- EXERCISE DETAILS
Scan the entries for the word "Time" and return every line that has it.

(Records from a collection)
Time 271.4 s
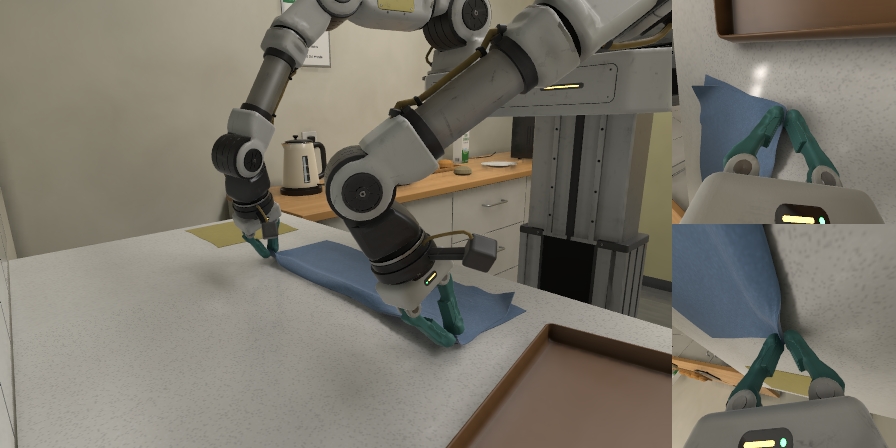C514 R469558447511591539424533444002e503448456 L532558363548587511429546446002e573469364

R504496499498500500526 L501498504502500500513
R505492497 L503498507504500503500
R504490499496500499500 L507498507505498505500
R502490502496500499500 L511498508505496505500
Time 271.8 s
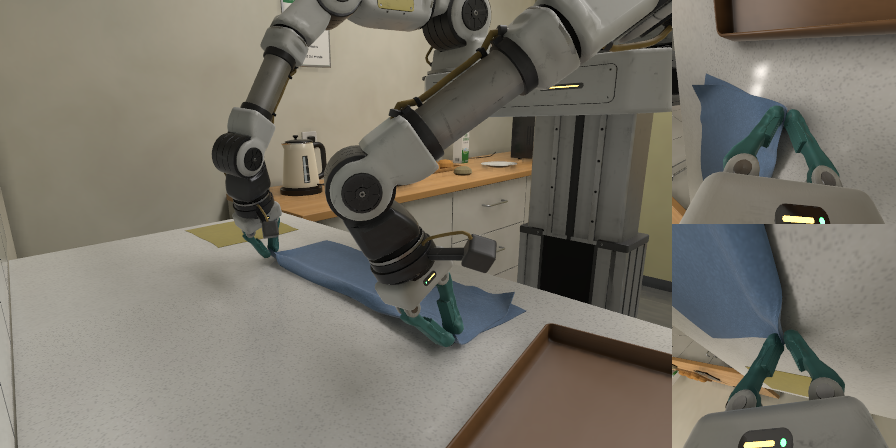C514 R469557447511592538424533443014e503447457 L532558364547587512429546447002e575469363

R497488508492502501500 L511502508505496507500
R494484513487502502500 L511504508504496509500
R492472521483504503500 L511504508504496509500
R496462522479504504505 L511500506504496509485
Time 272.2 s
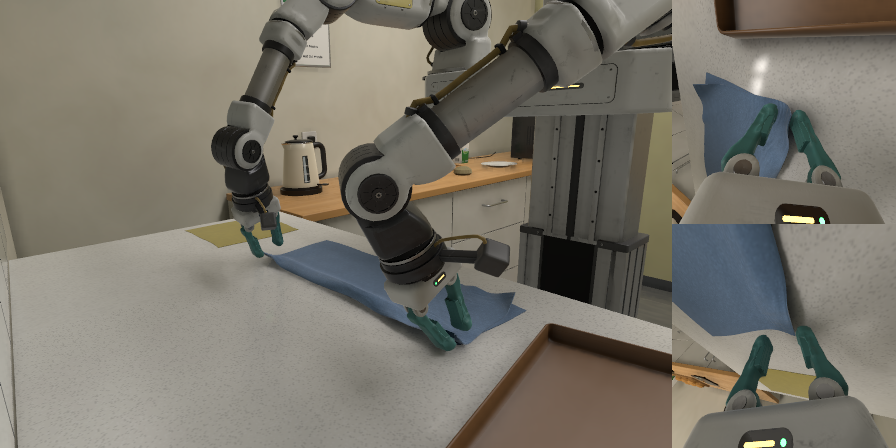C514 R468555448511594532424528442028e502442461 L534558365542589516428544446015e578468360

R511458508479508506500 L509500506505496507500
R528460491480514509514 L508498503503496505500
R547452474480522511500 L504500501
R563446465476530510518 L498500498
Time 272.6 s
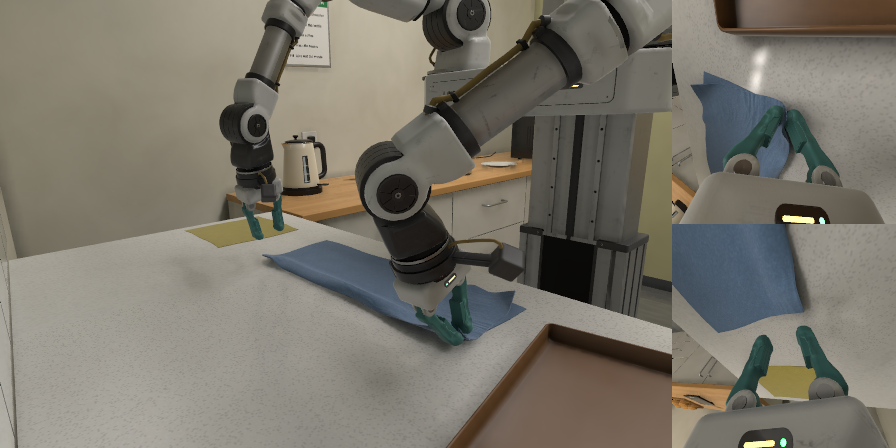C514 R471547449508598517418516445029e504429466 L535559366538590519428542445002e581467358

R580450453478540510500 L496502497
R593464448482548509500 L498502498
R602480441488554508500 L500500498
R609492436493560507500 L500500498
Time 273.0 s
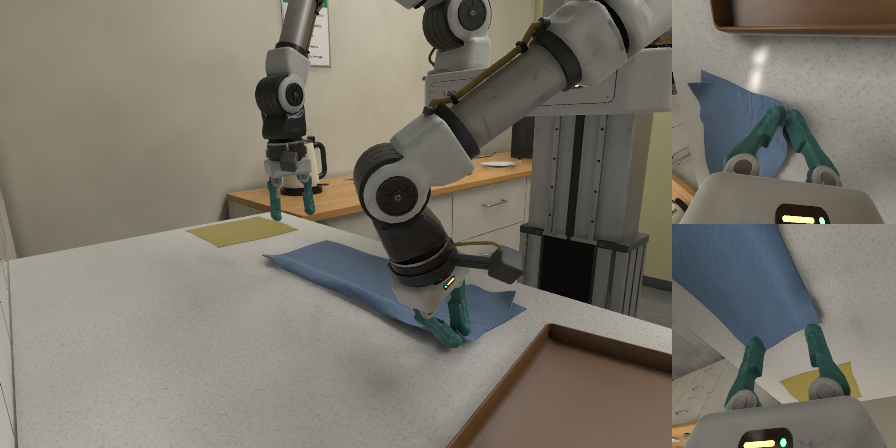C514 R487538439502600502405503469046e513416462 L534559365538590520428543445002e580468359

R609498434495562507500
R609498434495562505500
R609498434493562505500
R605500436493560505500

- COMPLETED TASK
Time 271.4 s
Time 271.8 s
Time 272.2 s
Time 272.6 s
Time 273.0 s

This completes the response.